Empirical likelihood-based confidence intervals for length-biased data

Abstract

Logistic or other constraints often preclude the possibility of conducting incident cohort studies. A feasible alternative in such cases is to conduct a cross-sectional prevalent cohort study for which we recruit prevalent cases, that is, subjects who have already experienced the initiating event, say the onset of a disease.
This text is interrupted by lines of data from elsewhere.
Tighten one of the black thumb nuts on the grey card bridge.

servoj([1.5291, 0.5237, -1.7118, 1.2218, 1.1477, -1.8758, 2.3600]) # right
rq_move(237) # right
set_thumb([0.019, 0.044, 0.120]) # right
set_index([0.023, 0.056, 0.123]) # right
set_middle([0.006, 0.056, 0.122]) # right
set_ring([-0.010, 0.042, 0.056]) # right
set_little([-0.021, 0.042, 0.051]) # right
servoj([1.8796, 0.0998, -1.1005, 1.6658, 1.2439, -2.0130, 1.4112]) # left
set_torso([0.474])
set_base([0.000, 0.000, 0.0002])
When the interest lies in estimating the lifespan between the initiating event and a terminating event, say death for instance, such subjects may be followed prospectively until the terminating event or loss to follow-up, whichever happens first. It is well known that prevalent cases have, on average, longer lifespans. As such, they do not constitute a representative random sample from the target population; they comprise a biased sample. If the initiating events are generated from a stationary Poisson process, the so-called stationarity assumption, this bias is called length bias. The current literature on length-biased sampling lacks a simple method for estimating the margin of errors of commonly used summary statistics. We fill this gap by using the empirical likelihood-based confidence intervals by adapting this method to right-censored length-biased survival data. Both large and small sample behaviors of these confidence intervals are studied. We illustrate our method by using a set of data on survival with dementia, collected as part of the Canadian Study of Health and Aging. © 2012 John Wiley & Sons, Ltd.